Die Nö. Landesregierung ist zur unverzüglichen Kundmachung dieses Ausspruches im LGBl. verpflichtet.
Begründung
Entscheidungsgründe:
I. 1. Mit dem Beschl. vom 8. November 1983, A39/83, stellt der VwGH gemäß Art139 B-VG den Antrag, "festzustellen,
daß die V des Gemeinderates der Marktgemeinde Perchtoldsdorf vom 3. Juli 1964, betreffend Erlassung eines Regulierungsplanes (Ortsbausatzungen von Perchtoldsdorf) gesetzwidrig war,
in eventu festzustellen, daß diese V bezüglich der Grundstücke Nr. 2585/108, 2585/109 und 2585/110, KG Perchtoldsdorf, gesetzwidrig war,
in eventu festzustellen, daß §30 der Ortsbausatzungen von Perchtoldsdorf bezüglich der Grundstücke Nr. 2585/108, 2585/109 und 2585/110, KG Perchtoldsdorf, gesetzwidrig war."
Der Antrag ist wie folgt begründet:
"In ihrer beim VwGH zur Zl. 82/05/0178 anhängigen Beschwerde bekämpfen die Beschwerdeführer einen Bescheid der Niederösterreichischen Landesregierung vom 14. Oktober 1982, mit welchem ihre, in Angelegenheit der Erteilung einer Baubewilligung erhobene Vorstellung gegen einen letztinstanzlichen Gemeindebescheid - Bescheid des Gemeinderates der Marktgemeinde Perchtoldsdorf vom 9. Juli 1980 - als unbegründet abgewiesen, bzw., insoweit die Verletzung subjektiv-öffentlicher Rechte behauptet wurde, als unzulässig zurückgewiesen wurde.

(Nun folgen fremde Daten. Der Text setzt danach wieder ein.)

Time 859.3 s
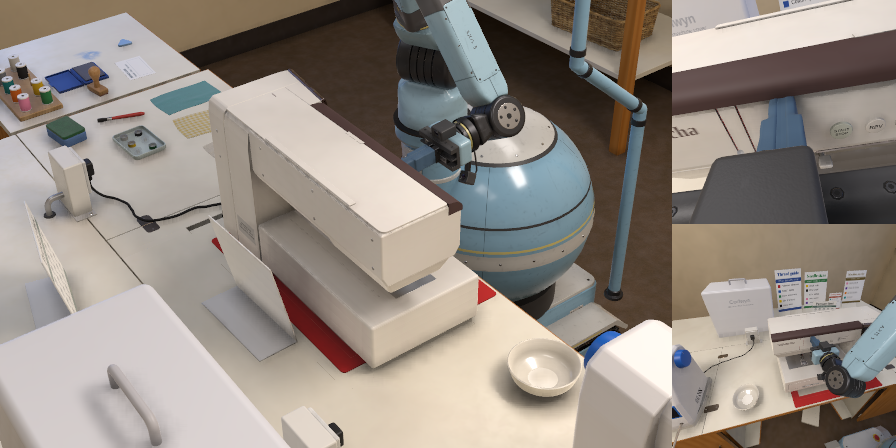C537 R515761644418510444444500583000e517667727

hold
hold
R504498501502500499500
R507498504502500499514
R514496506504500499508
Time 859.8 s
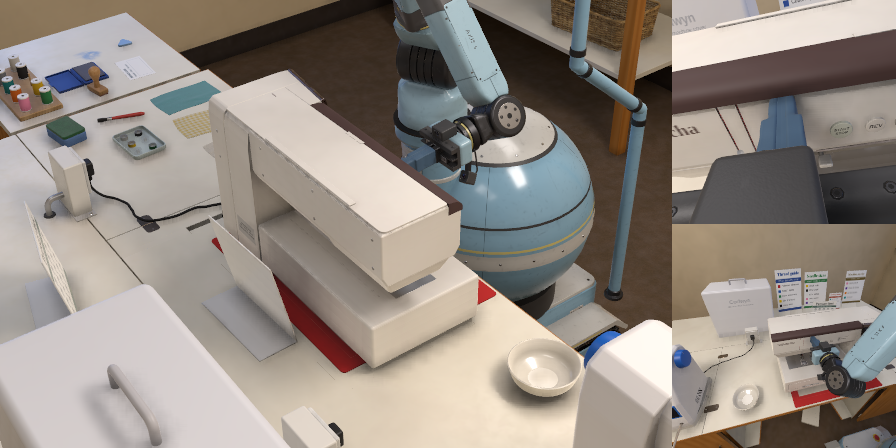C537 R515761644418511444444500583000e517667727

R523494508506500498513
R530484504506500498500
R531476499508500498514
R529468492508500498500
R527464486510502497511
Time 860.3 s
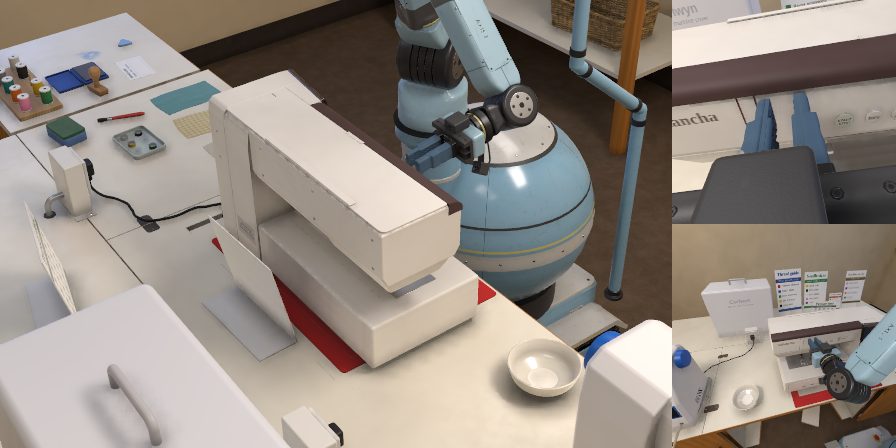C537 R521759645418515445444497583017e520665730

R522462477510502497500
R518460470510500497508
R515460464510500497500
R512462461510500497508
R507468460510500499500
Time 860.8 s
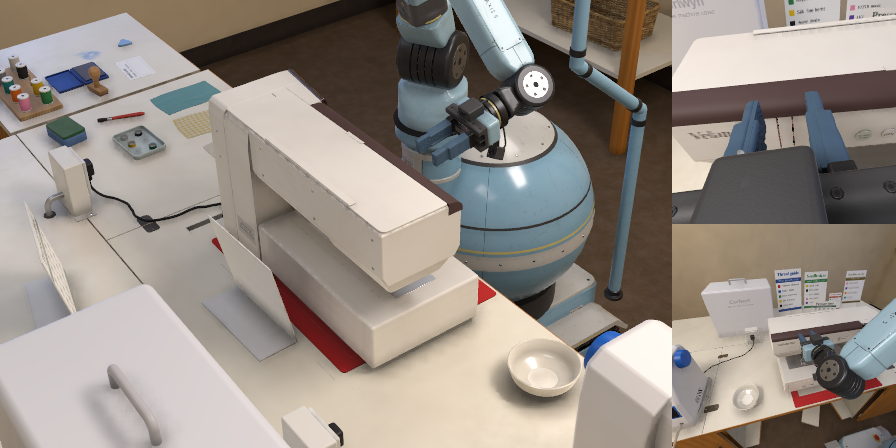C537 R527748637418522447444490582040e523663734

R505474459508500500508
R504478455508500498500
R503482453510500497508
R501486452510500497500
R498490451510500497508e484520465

Bei der Prüfung der Frage, ob Rechte der Beschwerdeführer - als Nachbarn - durch die Erteilung der Baubewilligung verletzt wurden, ging die Niederösterreichische Landesregierung davon aus, daß für die Frage der Zulässigkeit und des Ausmaßes einer Bauführung auf den Grundstücken Nr. 2585/108, 2585/109 und 2585/110, inneliegend in EZ 6694, KG Perchtoldsdorf, die Ortsbausatzungen der Marktgemeinde Perchtoldsdorf, beruhend auf einem Beschluß des Gemeinderates vom 3. Juli 1964, maßgeblich seien. Diese Auffassung vertritt auch die Marktgemeinde Perchtoldsdorf als mitgeteiligte Partei des verwaltungsgerichtlichen Verfahrens in ihrer Gegenschrift an den VwGH. Der VwGH teilt die Auffassung der belangten Behörde und der mitbeteiligten Partei, daß die Bestimmungen dieser Ortsbausatzungen im Beschwerdefall von den Verwaltungsbehörden anzuwenden waren, hat doch die Gemeinde Perchtoldsdorf einen neuen Bebauungsplan nach der nunmehr in Geltung stehenden Bauordnung bis zur Erlassung ihres Berufungsbescheides nicht rechtswirksam kundgemacht, sodaß nach den Übergangsbestimmungen der NÖ Bauordnung (§120) den bisherigen Raumordnungsplänen weiterhin Rechtswirksamkeit zukam.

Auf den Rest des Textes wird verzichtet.